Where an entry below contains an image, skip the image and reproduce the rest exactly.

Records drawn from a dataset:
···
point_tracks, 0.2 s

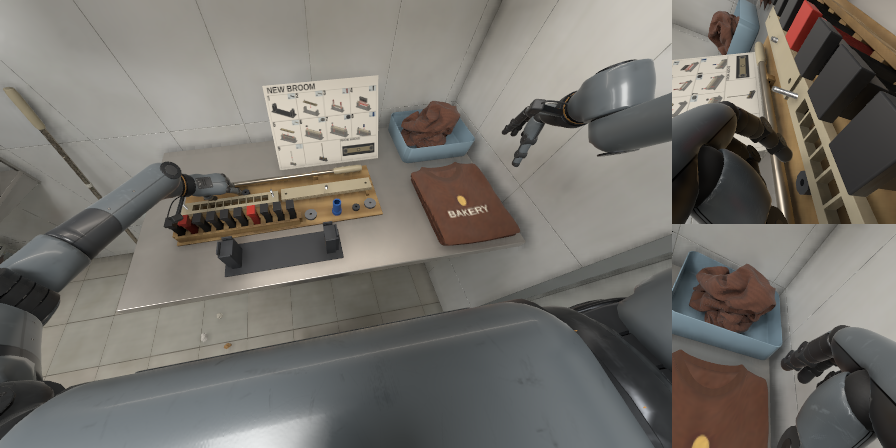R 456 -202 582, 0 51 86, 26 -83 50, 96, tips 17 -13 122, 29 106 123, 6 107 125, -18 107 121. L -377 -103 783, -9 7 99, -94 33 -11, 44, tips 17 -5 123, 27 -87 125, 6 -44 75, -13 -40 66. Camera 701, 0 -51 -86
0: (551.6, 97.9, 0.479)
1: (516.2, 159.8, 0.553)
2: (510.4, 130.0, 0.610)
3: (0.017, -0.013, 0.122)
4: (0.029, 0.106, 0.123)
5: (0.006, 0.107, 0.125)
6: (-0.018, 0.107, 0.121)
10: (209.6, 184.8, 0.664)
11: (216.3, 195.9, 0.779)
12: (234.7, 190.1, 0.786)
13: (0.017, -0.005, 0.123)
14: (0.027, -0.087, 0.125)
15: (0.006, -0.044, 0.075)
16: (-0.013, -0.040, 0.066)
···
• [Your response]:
point_tracks, 0.2 s

R 456 -202 582, 0 51 86, 26 -83 50, 96, tips 17 -13 122, 29 106 123, 6 107 125, -18 107 121. L -377 -103 783, -9 7 99, -94 33 -11, 44, tips 17 -5 123, 27 -87 125, 6 -44 75, -13 -40 66. Camera 701, 0 -51 -86
0: (551.6, 97.9, 0.479)
1: (516.2, 159.8, 0.553)
2: (510.4, 130.0, 0.610)
3: (0.017, -0.013, 0.122)
4: (0.029, 0.106, 0.123)
5: (0.006, 0.107, 0.125)
6: (-0.018, 0.107, 0.121)
10: (209.6, 184.8, 0.664)
11: (216.3, 195.9, 0.779)
12: (234.7, 190.1, 0.786)
13: (0.017, -0.005, 0.123)
14: (0.027, -0.087, 0.125)
15: (0.006, -0.044, 0.075)
16: (-0.013, -0.040, 0.066)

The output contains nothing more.